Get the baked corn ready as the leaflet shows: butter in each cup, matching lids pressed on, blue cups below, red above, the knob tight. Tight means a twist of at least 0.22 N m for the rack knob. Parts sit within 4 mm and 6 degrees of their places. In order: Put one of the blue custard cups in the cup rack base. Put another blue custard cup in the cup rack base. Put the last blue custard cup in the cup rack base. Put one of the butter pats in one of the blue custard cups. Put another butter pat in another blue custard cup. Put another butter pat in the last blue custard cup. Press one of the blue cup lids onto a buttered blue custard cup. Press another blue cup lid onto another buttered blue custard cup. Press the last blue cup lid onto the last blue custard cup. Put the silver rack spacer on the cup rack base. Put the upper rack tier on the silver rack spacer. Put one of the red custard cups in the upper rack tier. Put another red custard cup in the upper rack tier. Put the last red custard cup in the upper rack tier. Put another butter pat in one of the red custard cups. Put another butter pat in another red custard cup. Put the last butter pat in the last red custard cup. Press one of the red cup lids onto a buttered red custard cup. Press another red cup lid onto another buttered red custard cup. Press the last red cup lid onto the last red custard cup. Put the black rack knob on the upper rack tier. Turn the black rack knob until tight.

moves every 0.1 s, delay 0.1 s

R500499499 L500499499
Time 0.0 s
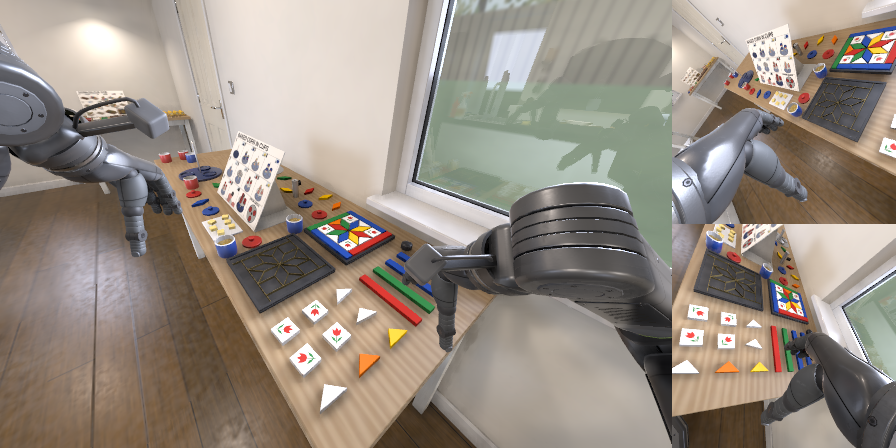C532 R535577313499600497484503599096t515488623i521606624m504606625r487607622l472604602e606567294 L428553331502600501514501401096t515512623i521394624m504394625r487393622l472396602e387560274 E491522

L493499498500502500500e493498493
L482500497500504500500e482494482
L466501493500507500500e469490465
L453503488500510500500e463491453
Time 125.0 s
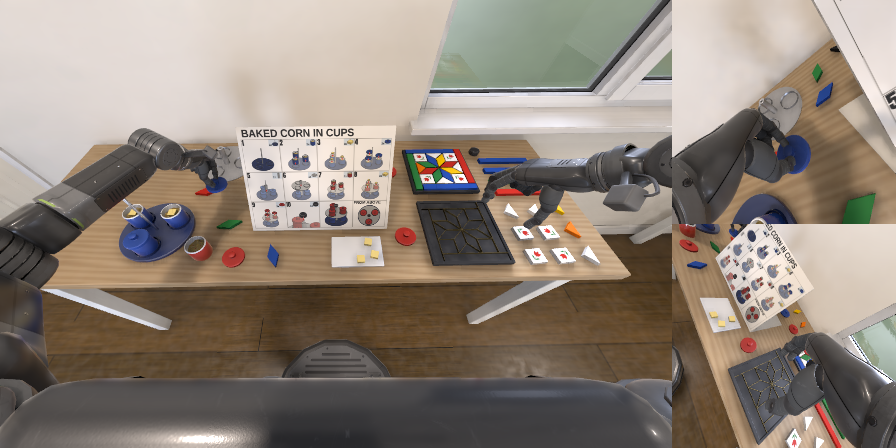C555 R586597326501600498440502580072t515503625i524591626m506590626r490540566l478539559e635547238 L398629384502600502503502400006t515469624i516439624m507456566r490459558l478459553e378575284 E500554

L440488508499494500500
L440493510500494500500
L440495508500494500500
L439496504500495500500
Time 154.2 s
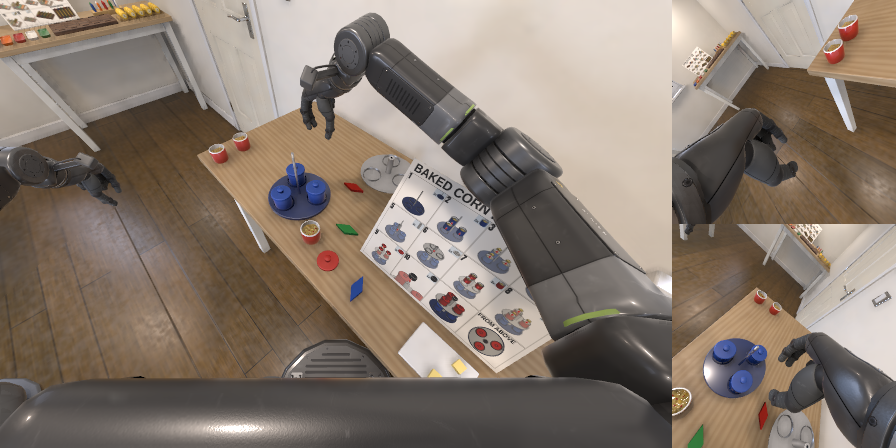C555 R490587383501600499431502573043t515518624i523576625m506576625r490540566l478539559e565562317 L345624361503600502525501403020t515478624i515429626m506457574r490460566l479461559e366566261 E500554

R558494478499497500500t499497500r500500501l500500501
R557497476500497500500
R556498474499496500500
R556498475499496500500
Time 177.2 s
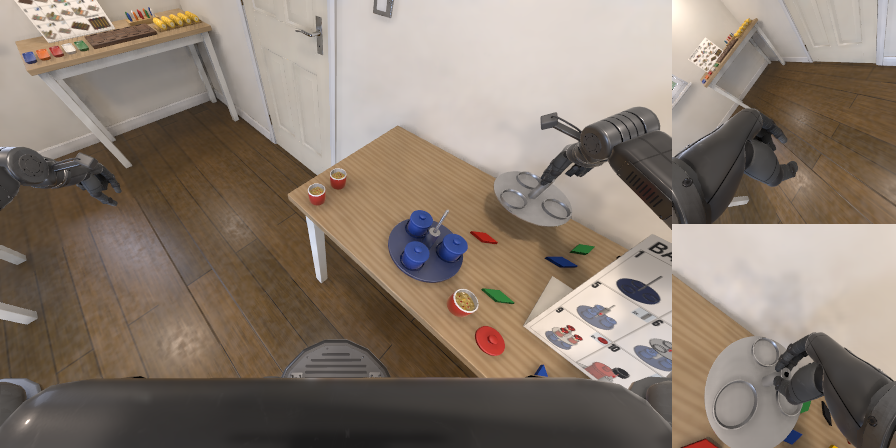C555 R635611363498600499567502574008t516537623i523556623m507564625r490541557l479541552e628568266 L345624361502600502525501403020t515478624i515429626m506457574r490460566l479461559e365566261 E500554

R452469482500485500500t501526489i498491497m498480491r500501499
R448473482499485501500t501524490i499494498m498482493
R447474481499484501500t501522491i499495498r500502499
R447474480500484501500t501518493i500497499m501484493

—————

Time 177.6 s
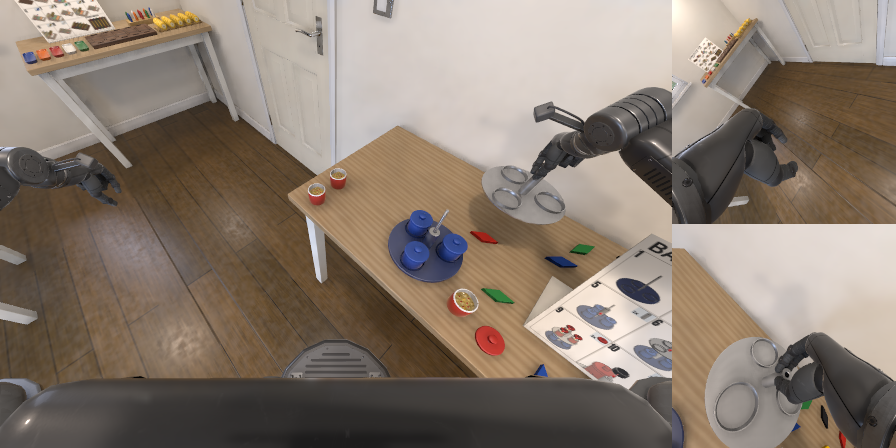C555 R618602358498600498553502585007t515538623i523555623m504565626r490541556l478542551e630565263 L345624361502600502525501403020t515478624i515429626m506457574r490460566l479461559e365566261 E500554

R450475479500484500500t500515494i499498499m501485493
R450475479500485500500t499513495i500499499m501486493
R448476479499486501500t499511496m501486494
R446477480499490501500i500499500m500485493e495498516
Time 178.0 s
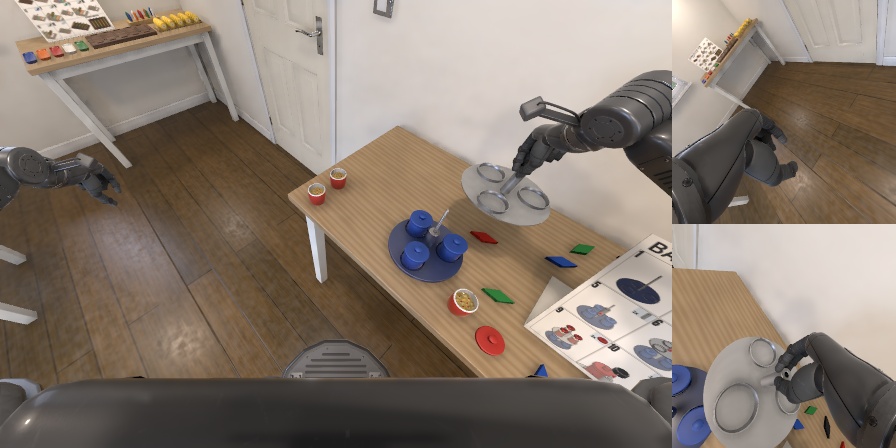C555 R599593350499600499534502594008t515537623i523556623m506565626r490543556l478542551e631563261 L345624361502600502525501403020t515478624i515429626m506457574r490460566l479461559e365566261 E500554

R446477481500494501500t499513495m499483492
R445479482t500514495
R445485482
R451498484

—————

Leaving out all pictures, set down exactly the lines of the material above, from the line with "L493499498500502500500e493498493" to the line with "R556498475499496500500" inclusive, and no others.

L493499498500502500500e493498493
L482500497500504500500e482494482
L466501493500507500500e469490465
L453503488500510500500e463491453
Time 125.0 s
C555 R586597326501600498440502580072t515503625i524591626m506590626r490540566l478539559e635547238 L398629384502600502503502400006t515469624i516439624m507456566r490459558l478459553e378575284 E500554

L440488508499494500500
L440493510500494500500
L440495508500494500500
L439496504500495500500
Time 154.2 s
C555 R490587383501600499431502573043t515518624i523576625m506576625r490540566l478539559e565562317 L345624361503600502525501403020t515478624i515429626m506457574r490460566l479461559e366566261 E500554

R558494478499497500500t499497500r500500501l500500501
R557497476500497500500
R556498474499496500500
R556498475499496500500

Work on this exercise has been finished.